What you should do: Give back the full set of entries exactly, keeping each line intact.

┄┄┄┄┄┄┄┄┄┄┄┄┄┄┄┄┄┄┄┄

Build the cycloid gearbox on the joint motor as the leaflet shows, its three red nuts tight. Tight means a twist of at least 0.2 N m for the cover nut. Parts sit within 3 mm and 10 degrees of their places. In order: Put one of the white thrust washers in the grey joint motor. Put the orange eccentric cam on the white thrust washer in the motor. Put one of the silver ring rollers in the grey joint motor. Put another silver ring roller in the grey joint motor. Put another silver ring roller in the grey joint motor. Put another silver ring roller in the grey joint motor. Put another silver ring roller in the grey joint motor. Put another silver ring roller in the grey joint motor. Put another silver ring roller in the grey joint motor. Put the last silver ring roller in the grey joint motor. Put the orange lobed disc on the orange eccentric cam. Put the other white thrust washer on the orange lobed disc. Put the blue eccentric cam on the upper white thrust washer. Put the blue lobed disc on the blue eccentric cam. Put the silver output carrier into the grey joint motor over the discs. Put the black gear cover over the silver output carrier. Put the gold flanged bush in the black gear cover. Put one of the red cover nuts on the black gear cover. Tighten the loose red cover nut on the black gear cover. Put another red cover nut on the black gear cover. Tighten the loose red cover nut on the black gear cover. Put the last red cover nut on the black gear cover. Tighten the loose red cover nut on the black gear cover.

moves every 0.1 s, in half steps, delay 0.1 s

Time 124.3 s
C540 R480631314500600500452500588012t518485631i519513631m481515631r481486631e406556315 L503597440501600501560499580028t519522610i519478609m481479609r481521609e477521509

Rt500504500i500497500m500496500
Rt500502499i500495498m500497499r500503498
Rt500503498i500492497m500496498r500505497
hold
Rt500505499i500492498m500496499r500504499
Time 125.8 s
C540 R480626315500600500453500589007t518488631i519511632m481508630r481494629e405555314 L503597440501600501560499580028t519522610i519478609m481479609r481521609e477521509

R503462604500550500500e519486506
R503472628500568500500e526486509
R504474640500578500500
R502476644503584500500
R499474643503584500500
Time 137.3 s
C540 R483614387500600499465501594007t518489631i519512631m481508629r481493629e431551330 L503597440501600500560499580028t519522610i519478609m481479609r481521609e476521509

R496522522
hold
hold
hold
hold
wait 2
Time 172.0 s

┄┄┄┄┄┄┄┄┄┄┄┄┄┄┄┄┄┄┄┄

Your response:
Build the cycloid gearbox on the joint motor as the leaflet shows, its three red nuts tight. Tight means a twist of at least 0.2 N m for the cover nut. Parts sit within 3 mm and 10 degrees of their places. In order: Put one of the white thrust washers in the grey joint motor. Put the orange eccentric cam on the white thrust washer in the motor. Put one of the silver ring rollers in the grey joint motor. Put another silver ring roller in the grey joint motor. Put another silver ring roller in the grey joint motor. Put another silver ring roller in the grey joint motor. Put another silver ring roller in the grey joint motor. Put another silver ring roller in the grey joint motor. Put another silver ring roller in the grey joint motor. Put the last silver ring roller in the grey joint motor. Put the orange lobed disc on the orange eccentric cam. Put the other white thrust washer on the orange lobed disc. Put the blue eccentric cam on the upper white thrust washer. Put the blue lobed disc on the blue eccentric cam. Put the silver output carrier into the grey joint motor over the discs. Put the black gear cover over the silver output carrier. Put the gold flanged bush in the black gear cover. Put one of the red cover nuts on the black gear cover. Tighten the loose red cover nut on the black gear cover. Put another red cover nut on the black gear cover. Tighten the loose red cover nut on the black gear cover. Put the last red cover nut on the black gear cover. Tighten the loose red cover nut on the black gear cover.

moves every 0.1 s, in half steps, delay 0.1 s

Time 124.3 s
C540 R480631314500600500452500588012t518485631i519513631m481515631r481486631e406556315 L503597440501600501560499580028t519522610i519478609m481479609r481521609e477521509

Rt500504500i500497500m500496500
Rt500502499i500495498m500497499r500503498
Rt500503498i500492497m500496498r500505497
hold
Rt500505499i500492498m500496499r500504499
Time 125.8 s
C540 R480626315500600500453500589007t518488631i519511632m481508630r481494629e405555314 L503597440501600501560499580028t519522610i519478609m481479609r481521609e477521509

R503462604500550500500e519486506
R503472628500568500500e526486509
R504474640500578500500
R502476644503584500500
R499474643503584500500
Time 137.3 s
C540 R483614387500600499465501594007t518489631i519512631m481508629r481493629e431551330 L503597440501600500560499580028t519522610i519478609m481479609r481521609e476521509

R496522522
hold
hold
hold
hold
wait 2
Time 172.0 s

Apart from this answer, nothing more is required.